In short, the paper shows that full-duplex spoken dialogue systems can be made multimodal in both understanding and generation, moving conversational AI closer to the simultaneous speech-plus-face behavior of human interaction.
Code & Implementation
The moshi repository contains the full codebase for the Moshi model, a speech-text foundation model and full-duplex spoken dialogue framework. The repository supports three main implementations of the Moshi inference stack:
- PyTorch Implementation (in
moshi/): Intended for research and tinkering, this contains the PyTorch code for Moshi and Mimi, the streaming neural audio codec used by Moshi. - MLX Implementation (in
moshi_mlx/): Designed for on-device inference on macOS and iPhone. - Rust Implementation (in
rust/): Production-grade implementation including Rust bindings for Mimi.
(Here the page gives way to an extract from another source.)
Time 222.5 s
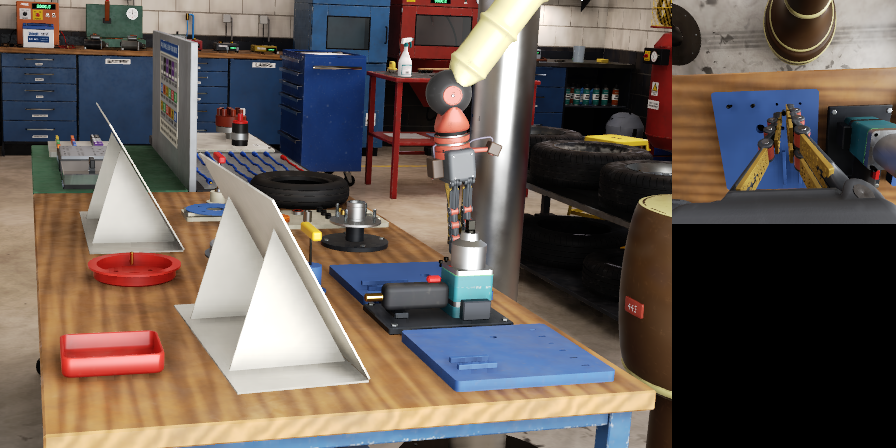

The model jointly processes two audio streams (user and Moshi's own speech) as well as textual tokens representing Moshi's inner monologue to enhance generation quality. Mimi is a key component that encodes and decodes 24 kHz audio to a compressed representation in a streaming manner, enabling low latency.
The PyTorch code includes scripts for serving the model in a streaming interactive mode with a web UI client accessible on localhost, and also offers a programmatic API for streaming encoding/decoding and model inference.
This codebase directly supports the methods described in the paper by providing the end-to-end architecture combining the speech codec (Mimi) and the dialogue LM (Moshi). It enables real-time, low-latency spoken dialogue as well as potential extensions to incorporate facial generation as described in the paper.